Hay resabios de autoritarismo y naturalmente todos los países debemos estar muy atentos a su resurgimiento. Un hecho concreto es el de que los movimientos militares en las dos últimas décadas con las excepciones conocidas, no han tenido éxito ni posibilidades de reproducir experiencias que ya parecen superadas. Pero el autoritarismo como tal resurge bajo nuevos ropajes y, por lo tanto, es absolutamente importante que los sectores democráticos no bajemos nunca la guardia y estemos atentos a los cantos de sirena de estas propuestas aparentemente eficaces para enfrentar la solución de nuestros problemas que terminan en la práctica destruyendo las bases morales o la institucionalidad democrática, o las economías de estos países. Tenemos razones fundadas para creer que el desarrollo, el crecimiento económico, el progreso, el bienestar son fruto y consecuencia siempre de regímenes democráticos y de un respeto irrestricto a la Constitución.

Del estatismo a ultranza de Alan García el Perú saltó al neoliberalismo de Fujimori y de Alejandro Toledo. ¿Hay la esperanza en las próximas elecciones de que su país encuentre otra opción de modelo de desarrollo económico?

No creo tanto como eso, pero tengo la impresión que hay una opinión generalizada en advertir que el modelo impuesto por el Consenso de Washington tiene deficiencias que resultan notorias y que es importante enmendar y corregir. Es preciso, entonces, dar una oportunidad a nuestros países para un crecimiento más armónico, y al mismo tiempo más dinámico. Con esto quiero decir es que cualquier proceso de desarrollo en el futuro debe afincarse en un decidido propósito descentralizador que valorice las capacidades y posibilidades de las regiones del interior de nuestros países que genere una suerte de impulso autonómico que, con la vista puesta en la globalización, les permita participar en las enormes posibilidades que ahora se han abierto en el ámbito económico, superando esa estructura primaria de recursos naturales o comodities por un sistema de producción y exportación de bienes con alto valor agregado.

¿Cómo analiza la negociación del Tratado de Libre Comercio que aspiran a suscribir Perú, Ecuador y Colombia con los Estados Unidos?

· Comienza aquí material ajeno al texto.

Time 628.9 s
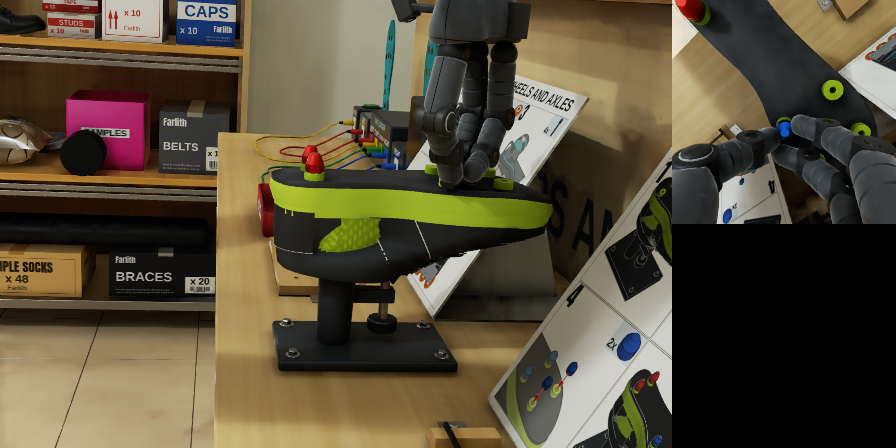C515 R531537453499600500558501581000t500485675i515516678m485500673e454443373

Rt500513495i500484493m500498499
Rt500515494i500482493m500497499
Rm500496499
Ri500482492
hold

En el caso del Perú hay como en todo el resto de América Latina posiciones encontradas. El partido Acción Popular al que yo pertenezco favorece la celebración del TLC a condición de que se resuelvan algunos de los países sensibles que en la negociación hasta ahora llevada a cabo, al parecer, no se han resuelto exitosamente. Ello tiene que ver con derechos intelectuales, protección de conocimientos tradicionales y con la protección también de algunos productos agrícolas que son muy sensibles eventualmente a la competencia externa. Entonces, si bien puede útil este tipo de tratado, no se puede desatender estas necesidades y requerimientos internos.

¿Cómo ve el horizonte político del Perú?

Está claro que en las elecciones de abril de 2006 habrá tres corrientes de opinión fuertes: una representada por la candidata Lourdes Flores, otra por mi partido Acción Popular con el Frente de Centro que propiciamos nosotros; y una tercera aupiciada por el partido Aprista que es una tendencia histórica conocida. Probablemente la izquierda genere una candidatura.

¿Qué análisis hace de la situación que ha generado Fujimori en Chile?

El caso Fujimori es de índole jurisdiccional. Él no tiene legalmente ninguna posibilidad de ser candidato porque la ley electoral se lo impide.